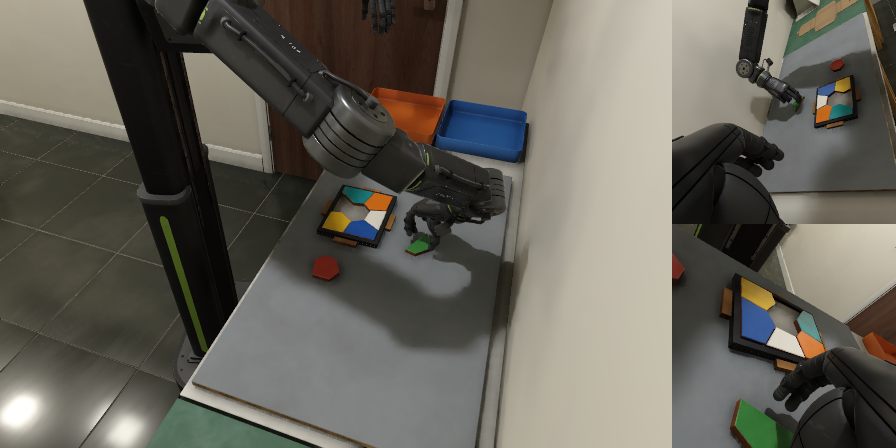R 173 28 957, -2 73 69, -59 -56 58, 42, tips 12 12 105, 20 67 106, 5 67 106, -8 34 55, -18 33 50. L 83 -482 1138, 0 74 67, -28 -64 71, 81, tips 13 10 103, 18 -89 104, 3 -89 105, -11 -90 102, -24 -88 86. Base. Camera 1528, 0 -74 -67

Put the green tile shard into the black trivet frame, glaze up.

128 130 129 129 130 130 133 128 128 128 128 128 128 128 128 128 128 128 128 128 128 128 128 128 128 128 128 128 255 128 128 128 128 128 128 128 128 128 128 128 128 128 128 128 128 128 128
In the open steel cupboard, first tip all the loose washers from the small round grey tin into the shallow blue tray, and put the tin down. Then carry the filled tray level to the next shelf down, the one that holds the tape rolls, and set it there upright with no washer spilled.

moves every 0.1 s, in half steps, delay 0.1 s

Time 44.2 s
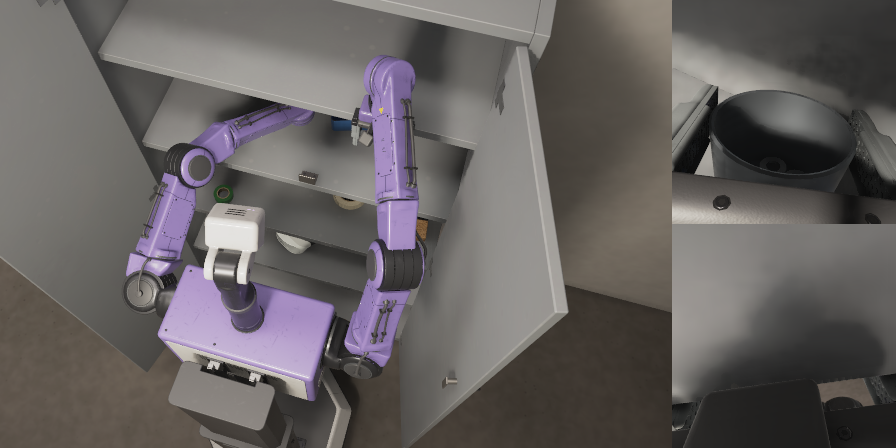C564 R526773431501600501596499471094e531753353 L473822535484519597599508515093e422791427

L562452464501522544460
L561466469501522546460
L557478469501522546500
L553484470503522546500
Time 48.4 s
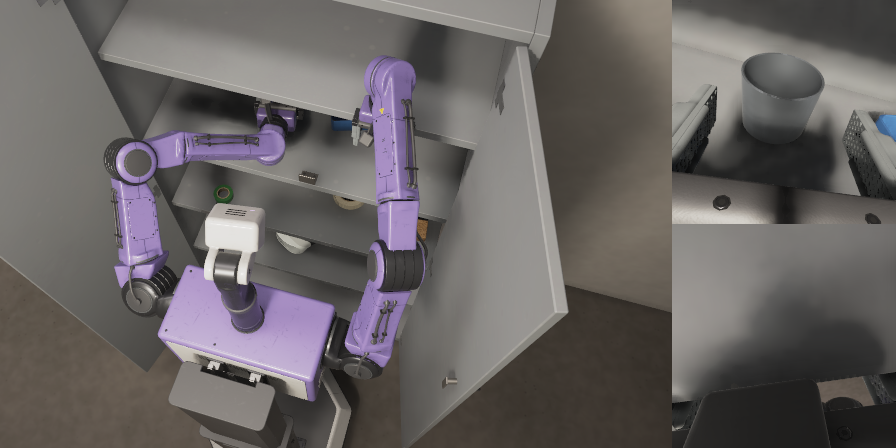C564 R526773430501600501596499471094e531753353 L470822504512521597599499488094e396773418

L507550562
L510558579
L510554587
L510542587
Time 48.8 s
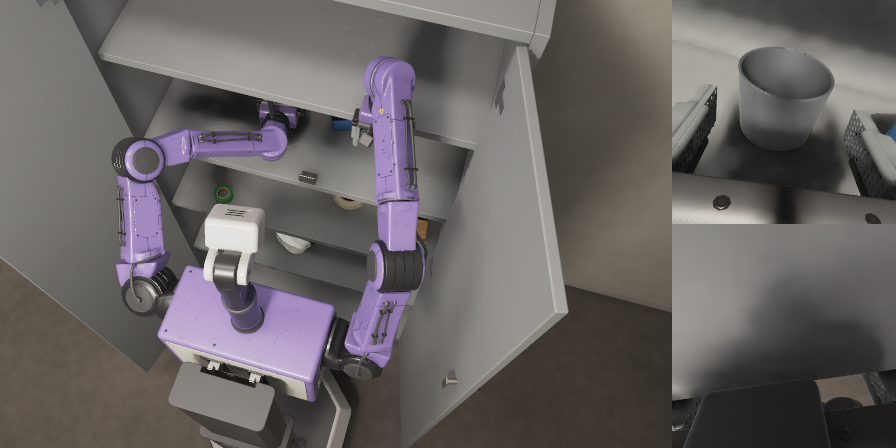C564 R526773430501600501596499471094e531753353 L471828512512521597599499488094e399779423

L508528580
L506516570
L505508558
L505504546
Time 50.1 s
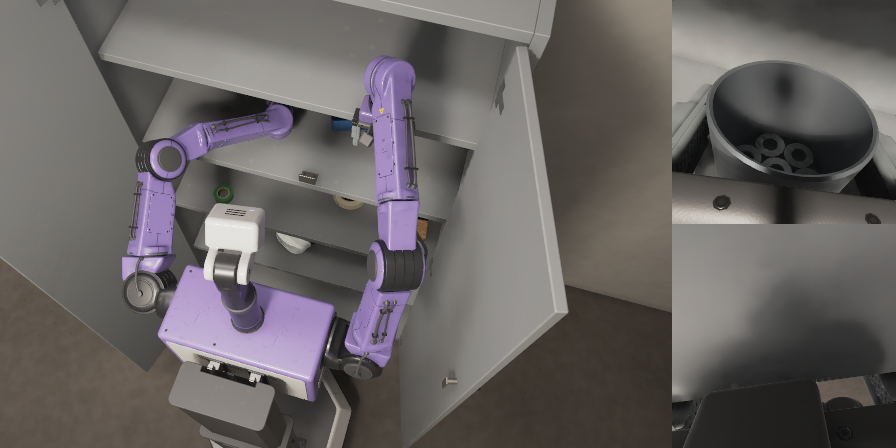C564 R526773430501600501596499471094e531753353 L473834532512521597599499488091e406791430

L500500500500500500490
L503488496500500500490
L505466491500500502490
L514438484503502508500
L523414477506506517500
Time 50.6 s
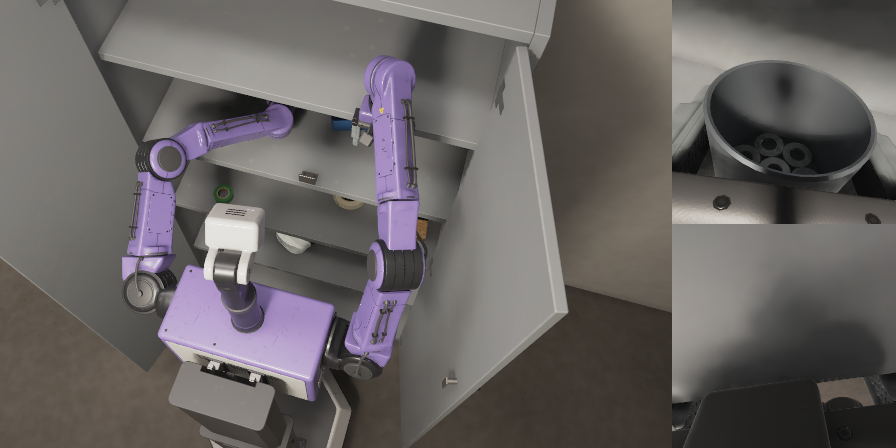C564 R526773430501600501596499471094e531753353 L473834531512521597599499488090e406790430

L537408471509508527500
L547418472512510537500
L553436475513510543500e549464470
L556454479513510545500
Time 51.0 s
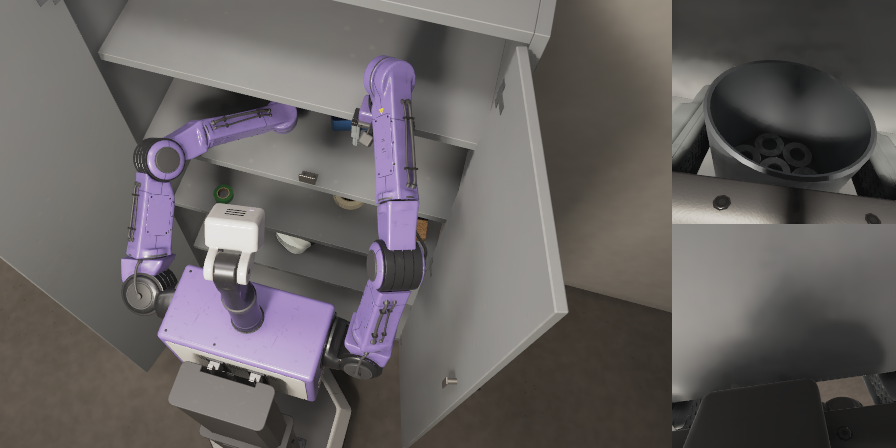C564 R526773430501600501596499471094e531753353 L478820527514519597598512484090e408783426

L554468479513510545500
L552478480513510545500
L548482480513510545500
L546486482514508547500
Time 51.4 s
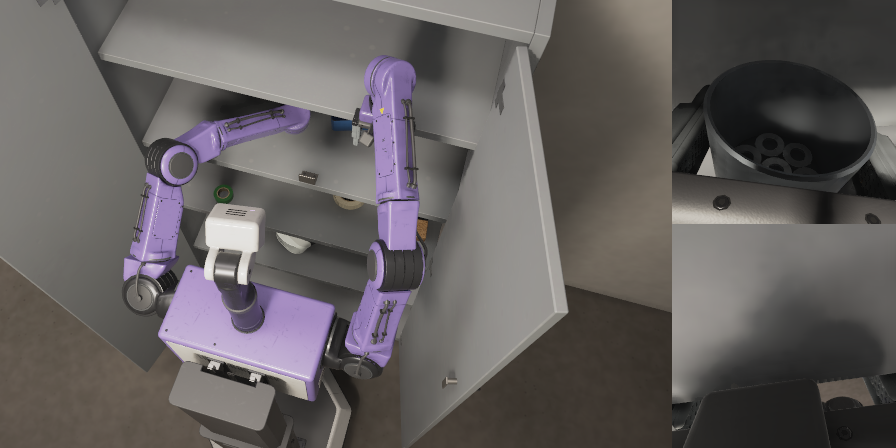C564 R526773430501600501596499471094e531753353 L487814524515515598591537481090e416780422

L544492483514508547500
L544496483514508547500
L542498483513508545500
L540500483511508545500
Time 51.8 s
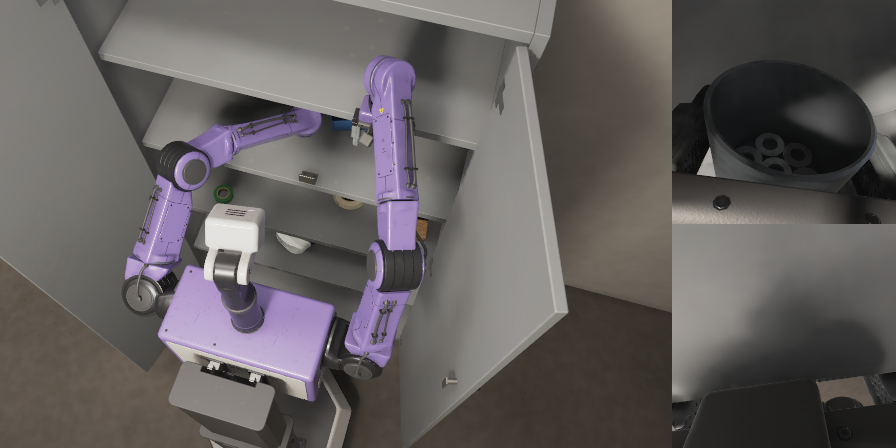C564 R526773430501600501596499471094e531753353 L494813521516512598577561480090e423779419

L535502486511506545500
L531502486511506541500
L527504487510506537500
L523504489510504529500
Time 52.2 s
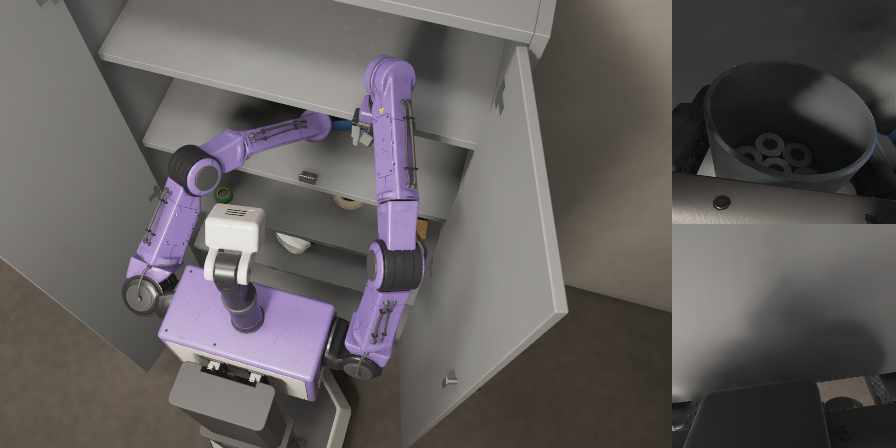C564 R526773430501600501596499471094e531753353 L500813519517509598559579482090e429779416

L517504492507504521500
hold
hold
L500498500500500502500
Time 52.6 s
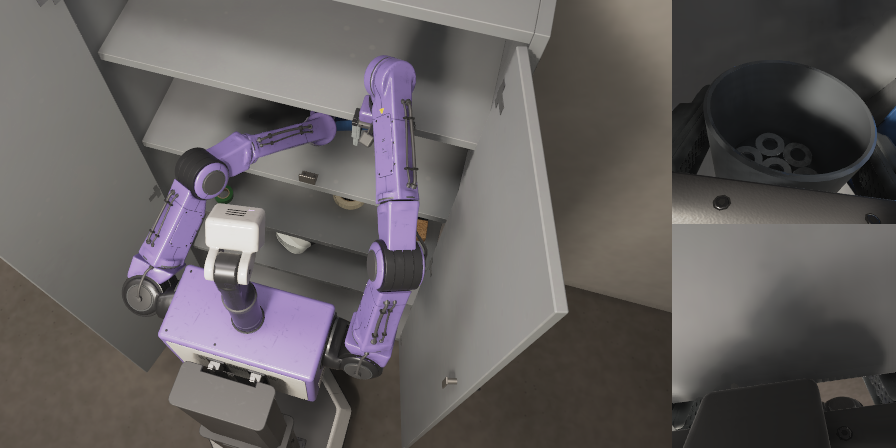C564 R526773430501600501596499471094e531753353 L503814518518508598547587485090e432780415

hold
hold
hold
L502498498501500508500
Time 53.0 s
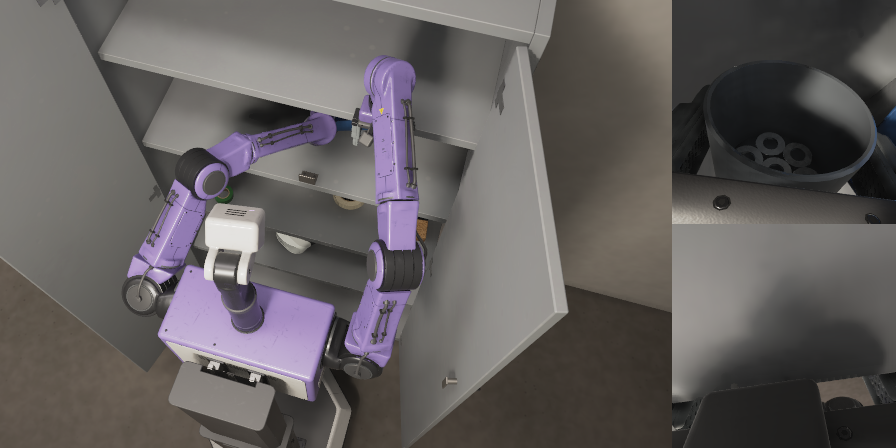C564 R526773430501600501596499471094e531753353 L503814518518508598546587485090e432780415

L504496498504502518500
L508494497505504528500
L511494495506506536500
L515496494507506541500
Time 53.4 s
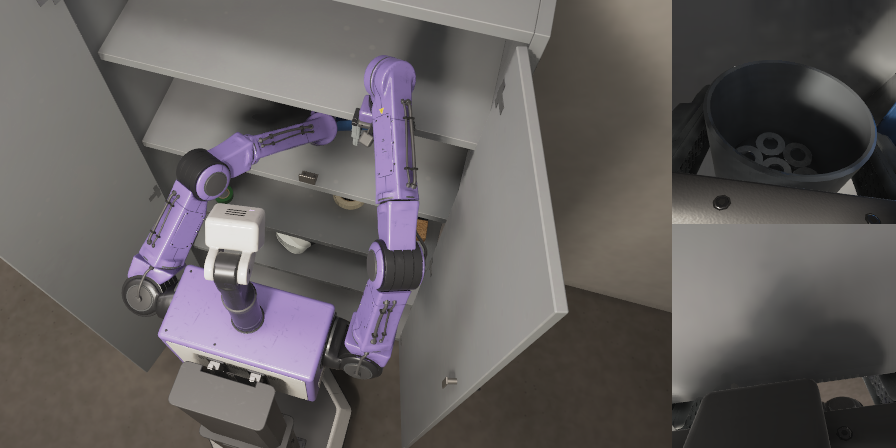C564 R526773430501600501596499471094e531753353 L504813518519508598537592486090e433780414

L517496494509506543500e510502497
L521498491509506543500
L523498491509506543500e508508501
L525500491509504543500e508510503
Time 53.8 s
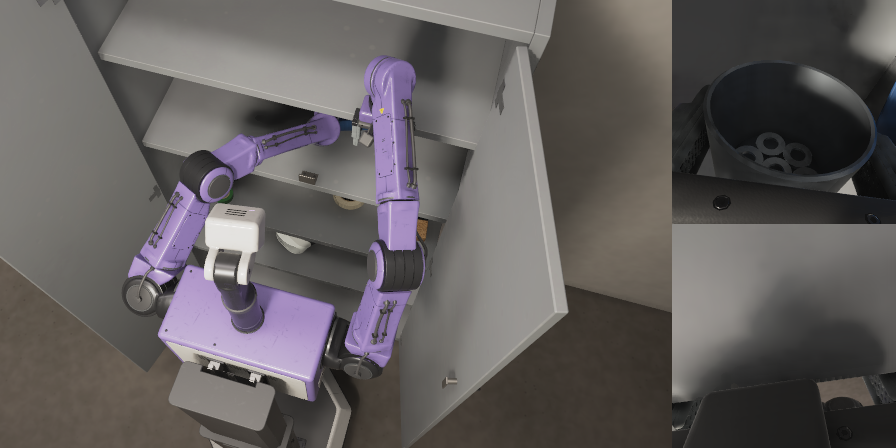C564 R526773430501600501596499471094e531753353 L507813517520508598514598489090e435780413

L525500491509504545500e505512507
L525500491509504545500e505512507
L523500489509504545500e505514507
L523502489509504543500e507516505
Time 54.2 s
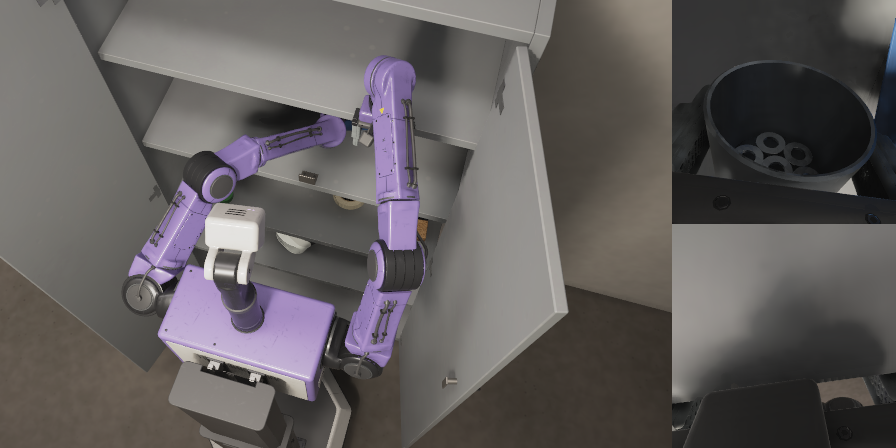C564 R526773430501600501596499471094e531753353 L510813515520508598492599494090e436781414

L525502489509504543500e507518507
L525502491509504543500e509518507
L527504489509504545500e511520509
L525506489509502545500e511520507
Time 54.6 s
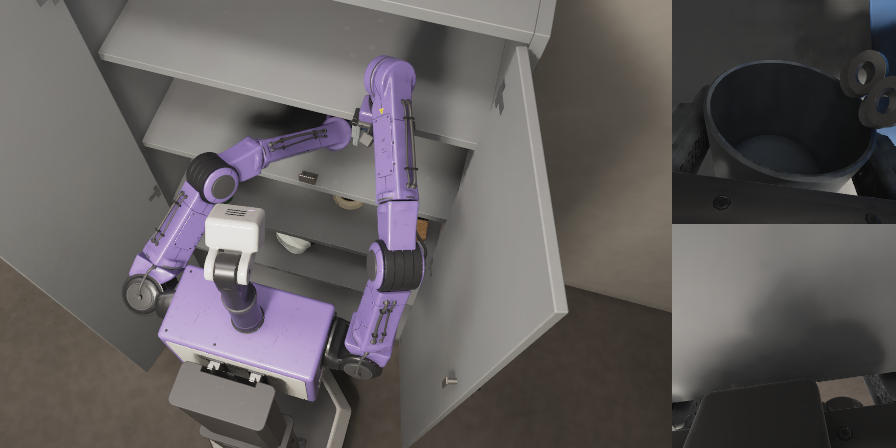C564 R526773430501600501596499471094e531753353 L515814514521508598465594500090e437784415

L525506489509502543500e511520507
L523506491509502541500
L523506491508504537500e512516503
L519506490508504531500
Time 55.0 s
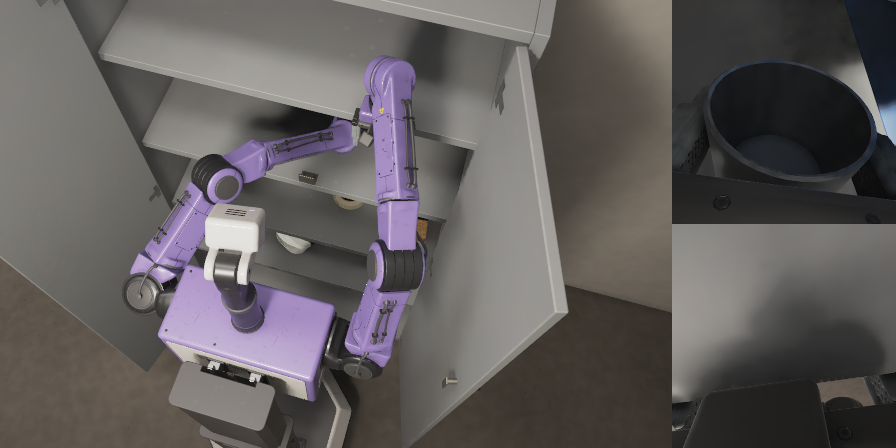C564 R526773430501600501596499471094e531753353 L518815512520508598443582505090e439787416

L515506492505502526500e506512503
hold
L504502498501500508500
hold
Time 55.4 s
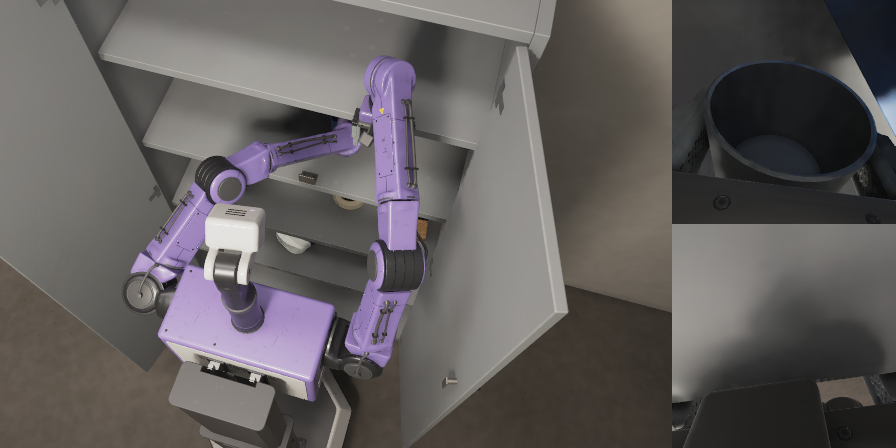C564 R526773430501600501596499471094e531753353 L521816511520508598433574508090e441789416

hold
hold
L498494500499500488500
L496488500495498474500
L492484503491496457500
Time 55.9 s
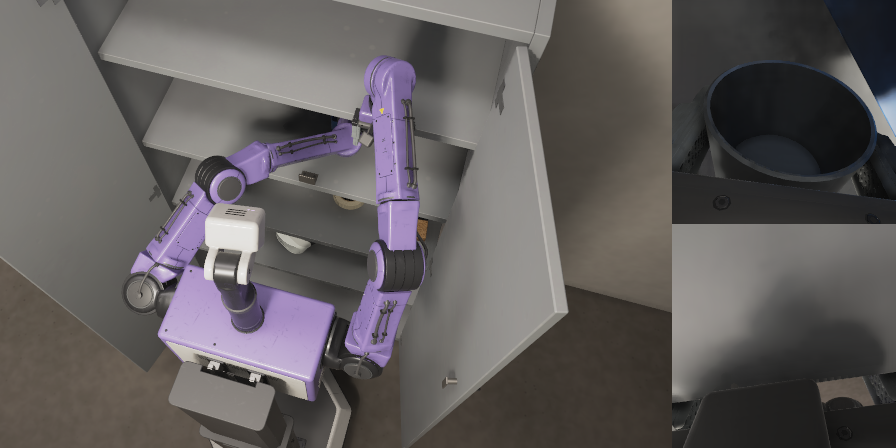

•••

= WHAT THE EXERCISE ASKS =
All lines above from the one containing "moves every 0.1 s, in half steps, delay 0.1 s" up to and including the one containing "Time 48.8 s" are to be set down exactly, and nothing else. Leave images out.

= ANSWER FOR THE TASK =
moves every 0.1 s, in half steps, delay 0.1 s

Time 44.2 s
C564 R526773431501600501596499471094e531753353 L473822535484519597599508515093e422791427

L562452464501522544460
L561466469501522546460
L557478469501522546500
L553484470503522546500
Time 48.4 s
C564 R526773430501600501596499471094e531753353 L470822504512521597599499488094e396773418

L507550562
L510558579
L510554587
L510542587
Time 48.8 s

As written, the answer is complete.